화학공학소재연구정보센터
Macromolecules, Vol.28, No.6, 1990-1998, 1995
Dynamics of Compressed Polymer Layers Adsorbed on Solid-Surfaces
The viscoelastic properties of thin polymer films confined between a sphere and a plane are investigated by use of a surface force apparatus designed as a rheometer operating at the molecular scale. Axial oscillatory motions yield a shear field from which a complex elastic modulus of the confined fluid can be deduced. As the sphere-plane distance is decreased, the fluid made of two adsorbed polymer layers and the free solution exhibits a liquid-solidlike transition at distance h(c).

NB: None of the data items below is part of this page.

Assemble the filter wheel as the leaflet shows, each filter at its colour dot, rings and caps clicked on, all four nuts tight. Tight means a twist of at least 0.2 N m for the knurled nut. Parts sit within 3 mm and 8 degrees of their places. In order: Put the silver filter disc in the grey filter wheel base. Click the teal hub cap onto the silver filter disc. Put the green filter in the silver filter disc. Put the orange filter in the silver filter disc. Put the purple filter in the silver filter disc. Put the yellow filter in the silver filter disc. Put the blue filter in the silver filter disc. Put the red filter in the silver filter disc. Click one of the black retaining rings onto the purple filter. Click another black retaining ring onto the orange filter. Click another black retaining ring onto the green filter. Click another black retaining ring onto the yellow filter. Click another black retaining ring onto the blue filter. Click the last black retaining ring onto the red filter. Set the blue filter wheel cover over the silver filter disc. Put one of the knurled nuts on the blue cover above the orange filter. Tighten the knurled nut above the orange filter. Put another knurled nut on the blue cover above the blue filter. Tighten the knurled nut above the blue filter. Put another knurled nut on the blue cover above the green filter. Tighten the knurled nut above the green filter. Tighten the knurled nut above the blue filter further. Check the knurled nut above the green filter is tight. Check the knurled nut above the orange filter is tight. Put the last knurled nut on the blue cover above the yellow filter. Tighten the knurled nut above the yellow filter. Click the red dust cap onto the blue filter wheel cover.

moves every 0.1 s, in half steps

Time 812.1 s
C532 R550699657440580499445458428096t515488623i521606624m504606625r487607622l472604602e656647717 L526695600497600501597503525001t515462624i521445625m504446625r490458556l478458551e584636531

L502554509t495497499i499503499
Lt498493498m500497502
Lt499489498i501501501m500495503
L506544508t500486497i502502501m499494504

The measured complex modulus can be split into an elastic modulus G(c) accounting for the compression of the adsorbed chains and a complex shear modulus G(H)*(omega) expressing the draining process at the interface. The elastic modulus G(c) is directly connected to the gradient of static repulsive forces, and a compression modulus E(N) Of the adsorbed overlapping layers can be deduced from G(c). The flow term G(H)*(omega) is discussed in terms of viscoelastic parameters (zero-shear viscosity eta(0), average relaxation time tau(0)) as a function of sphere-plane distance h. For moderately compressed layers, a correlation length xi can be defined either from the compression modulus E(N) or from the zero-shear viscosity eta 0. Both lengths scale as (h(c) - h)(-49).